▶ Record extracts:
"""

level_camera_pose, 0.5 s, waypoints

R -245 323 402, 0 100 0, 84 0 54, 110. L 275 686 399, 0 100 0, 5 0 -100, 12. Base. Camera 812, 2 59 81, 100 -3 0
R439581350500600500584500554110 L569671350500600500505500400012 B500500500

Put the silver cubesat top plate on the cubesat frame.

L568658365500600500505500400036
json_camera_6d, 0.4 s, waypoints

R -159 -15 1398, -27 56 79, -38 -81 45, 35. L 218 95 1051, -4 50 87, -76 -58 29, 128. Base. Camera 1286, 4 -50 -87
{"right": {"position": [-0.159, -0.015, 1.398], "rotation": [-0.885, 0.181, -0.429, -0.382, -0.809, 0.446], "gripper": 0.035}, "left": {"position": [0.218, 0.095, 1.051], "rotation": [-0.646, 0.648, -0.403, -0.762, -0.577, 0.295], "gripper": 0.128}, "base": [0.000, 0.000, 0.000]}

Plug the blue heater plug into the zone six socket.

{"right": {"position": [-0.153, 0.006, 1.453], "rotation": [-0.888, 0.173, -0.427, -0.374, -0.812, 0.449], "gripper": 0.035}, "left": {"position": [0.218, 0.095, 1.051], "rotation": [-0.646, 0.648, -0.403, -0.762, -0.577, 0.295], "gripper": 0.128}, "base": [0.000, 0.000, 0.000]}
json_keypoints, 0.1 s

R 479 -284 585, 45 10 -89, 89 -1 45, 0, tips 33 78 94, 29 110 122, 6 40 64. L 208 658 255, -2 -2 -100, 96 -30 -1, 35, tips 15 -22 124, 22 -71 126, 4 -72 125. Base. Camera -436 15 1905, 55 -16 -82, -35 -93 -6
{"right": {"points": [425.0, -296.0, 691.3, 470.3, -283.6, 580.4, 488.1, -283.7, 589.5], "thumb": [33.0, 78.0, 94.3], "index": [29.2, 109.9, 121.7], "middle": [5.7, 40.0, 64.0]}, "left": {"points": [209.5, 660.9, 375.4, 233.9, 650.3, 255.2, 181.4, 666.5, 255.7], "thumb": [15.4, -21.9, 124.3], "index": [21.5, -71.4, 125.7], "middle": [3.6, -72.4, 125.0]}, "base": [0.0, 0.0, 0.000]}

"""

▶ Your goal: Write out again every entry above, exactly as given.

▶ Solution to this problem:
level_camera_pose, 0.5 s, waypoints

R -245 323 402, 0 100 0, 84 0 54, 110. L 275 686 399, 0 100 0, 5 0 -100, 12. Base. Camera 812, 2 59 81, 100 -3 0
R439581350500600500584500554110 L569671350500600500505500400012 B500500500

Put the silver cubesat top plate on the cubesat frame.

L568658365500600500505500400036
json_camera_6d, 0.4 s, waypoints

R -159 -15 1398, -27 56 79, -38 -81 45, 35. L 218 95 1051, -4 50 87, -76 -58 29, 128. Base. Camera 1286, 4 -50 -87
{"right": {"position": [-0.159, -0.015, 1.398], "rotation": [-0.885, 0.181, -0.429, -0.382, -0.809, 0.446], "gripper": 0.035}, "left": {"position": [0.218, 0.095, 1.051], "rotation": [-0.646, 0.648, -0.403, -0.762, -0.577, 0.295], "gripper": 0.128}, "base": [0.000, 0.000, 0.000]}

Plug the blue heater plug into the zone six socket.

{"right": {"position": [-0.153, 0.006, 1.453], "rotation": [-0.888, 0.173, -0.427, -0.374, -0.812, 0.449], "gripper": 0.035}, "left": {"position": [0.218, 0.095, 1.051], "rotation": [-0.646, 0.648, -0.403, -0.762, -0.577, 0.295], "gripper": 0.128}, "base": [0.000, 0.000, 0.000]}
json_keypoints, 0.1 s

R 479 -284 585, 45 10 -89, 89 -1 45, 0, tips 33 78 94, 29 110 122, 6 40 64. L 208 658 255, -2 -2 -100, 96 -30 -1, 35, tips 15 -22 124, 22 -71 126, 4 -72 125. Base. Camera -436 15 1905, 55 -16 -82, -35 -93 -6
{"right": {"points": [425.0, -296.0, 691.3, 470.3, -283.6, 580.4, 488.1, -283.7, 589.5], "thumb": [33.0, 78.0, 94.3], "index": [29.2, 109.9, 121.7], "middle": [5.7, 40.0, 64.0]}, "left": {"points": [209.5, 660.9, 375.4, 233.9, 650.3, 255.2, 181.4, 666.5, 255.7], "thumb": [15.4, -21.9, 124.3], "index": [21.5, -71.4, 125.7], "middle": [3.6, -72.4, 125.0]}, "base": [0.0, 0.0, 0.000]}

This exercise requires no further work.